In general, at the cohort level, active energy expenditure tended to rise after estradiol rose and decline after estradiol fell. This pattern was strongest across a 10-day window around ovulation that captured major estradiol fluctuations, including the pre-ovulatory peak.
The greatest association was observed with estradiol compared to progesterone. Unlike some earlier studies, activity increased during the early follicular phase; specifically, active energy expenditure was higher than in the late follicular phase, mainly because participants took more steps rather than expending more energy per step. Since the study did not examine factors like menstrual symptoms, pain medication, food intake, or other behavioral factors, the reason for the increase remains unclear.
The findings are consistent with the possibility that naturally occurring hormonal changes may influence physical activity. Conversely, this suggests that activity patterns could eventually provide complementary information about menstrual-cycle physiology, but only after validation with simultaneous hormone and activity measurements in the same participants.
Taken together, the findings suggest that rising estradiol may influence physical activity, possibly through its physiological and psychological effects. For instance, it may act on certain parts of the hypothalamus to influence physical activity. The current study suggests a delayed association between estradiol and movement, although the authors note that the apparent delay could also reflect analytical misalignment between the activity cohort and the external hormone reference cohorts.
Based on this, the authors propose that wearable activity monitors could provide useful data to complement other menstrual-cycle and reproductive-health measures.
The authors point to the potential advantages of understanding how hormonal fluctuations affect energy expenditure in women. Besides providing evidence for more accommodating workplace and school environments, it could shed light on clinically relevant problems in women with altered hormonal profiles, including menopause or polycystic ovarian syndrome (PCOS).
Limitations
The study has several limitations. Different cohorts were used to derive activity patterns and hormone measurements, with cycles aligned using the LH surge. This means the findings should be interpreted as cohort-level associations, not proof that wearable activity data can track an individual’s hormone levels.
The sample size was relatively small and consisted of young, healthy, naturally menstruating women, limiting its generalizability.

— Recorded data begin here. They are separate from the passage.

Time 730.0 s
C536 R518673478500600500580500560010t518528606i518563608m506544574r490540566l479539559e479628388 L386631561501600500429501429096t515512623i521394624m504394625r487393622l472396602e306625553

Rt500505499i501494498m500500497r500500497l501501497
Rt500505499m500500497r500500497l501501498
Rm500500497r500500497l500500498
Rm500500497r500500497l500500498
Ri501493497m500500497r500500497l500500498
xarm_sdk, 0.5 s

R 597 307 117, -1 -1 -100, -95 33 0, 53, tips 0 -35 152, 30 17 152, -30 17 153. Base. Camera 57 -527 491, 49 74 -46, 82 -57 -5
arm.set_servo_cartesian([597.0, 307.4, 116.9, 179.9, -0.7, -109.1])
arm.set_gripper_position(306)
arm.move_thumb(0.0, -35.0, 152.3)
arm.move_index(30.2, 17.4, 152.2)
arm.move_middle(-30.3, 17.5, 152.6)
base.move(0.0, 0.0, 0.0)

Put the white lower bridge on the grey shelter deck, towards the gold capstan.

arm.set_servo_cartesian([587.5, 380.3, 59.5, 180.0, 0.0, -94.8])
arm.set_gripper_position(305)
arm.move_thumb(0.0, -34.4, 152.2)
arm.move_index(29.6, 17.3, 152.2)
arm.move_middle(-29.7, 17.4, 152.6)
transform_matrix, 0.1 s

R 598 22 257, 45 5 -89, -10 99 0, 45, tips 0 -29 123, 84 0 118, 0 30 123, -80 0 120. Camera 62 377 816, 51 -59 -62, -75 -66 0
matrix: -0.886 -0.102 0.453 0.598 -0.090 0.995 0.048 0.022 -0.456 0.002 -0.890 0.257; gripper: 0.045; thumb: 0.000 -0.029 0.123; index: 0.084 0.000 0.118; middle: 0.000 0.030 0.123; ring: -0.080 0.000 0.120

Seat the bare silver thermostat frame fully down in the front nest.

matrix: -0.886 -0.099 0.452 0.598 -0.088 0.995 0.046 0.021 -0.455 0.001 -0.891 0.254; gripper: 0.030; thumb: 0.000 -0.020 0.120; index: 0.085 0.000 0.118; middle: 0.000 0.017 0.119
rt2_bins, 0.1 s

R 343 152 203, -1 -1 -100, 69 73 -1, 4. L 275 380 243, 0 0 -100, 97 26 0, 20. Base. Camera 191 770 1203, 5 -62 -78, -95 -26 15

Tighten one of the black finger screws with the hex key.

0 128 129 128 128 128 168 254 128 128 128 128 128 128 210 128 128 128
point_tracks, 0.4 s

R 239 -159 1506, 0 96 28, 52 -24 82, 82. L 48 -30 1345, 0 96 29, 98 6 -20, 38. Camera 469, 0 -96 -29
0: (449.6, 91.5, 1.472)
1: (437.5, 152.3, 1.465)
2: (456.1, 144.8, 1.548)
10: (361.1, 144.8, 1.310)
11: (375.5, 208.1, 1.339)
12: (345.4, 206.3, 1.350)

Factors outside hormonal fluctuations might affect activity levels, such as work schedules, illness, sleep duration and quality, stress, and lifestyle. Activity was recorded for 28 days, which may have truncated luteal or follicular phases in participants with cycles longer than 30 days, and some phase data were circularly realigned from consecutive cycles.
The study also lacked participant-specific hormone measurements, so it could not determine whether any participants had an anovulatory cycle, which could affect progesterone patterns.
Conclusions
Overall, the study suggests that daily physical activity measured by wearable devices correlates at the cohort level with fluctuations in estradiol during the menstrual cycle and may offer a convenient, non-invasive way to study how menstrual-cycle physiology relates to movement. Further research in larger and more diverse populations, with simultaneous activity and hormone measurements in the same participants, is needed to validate the findings.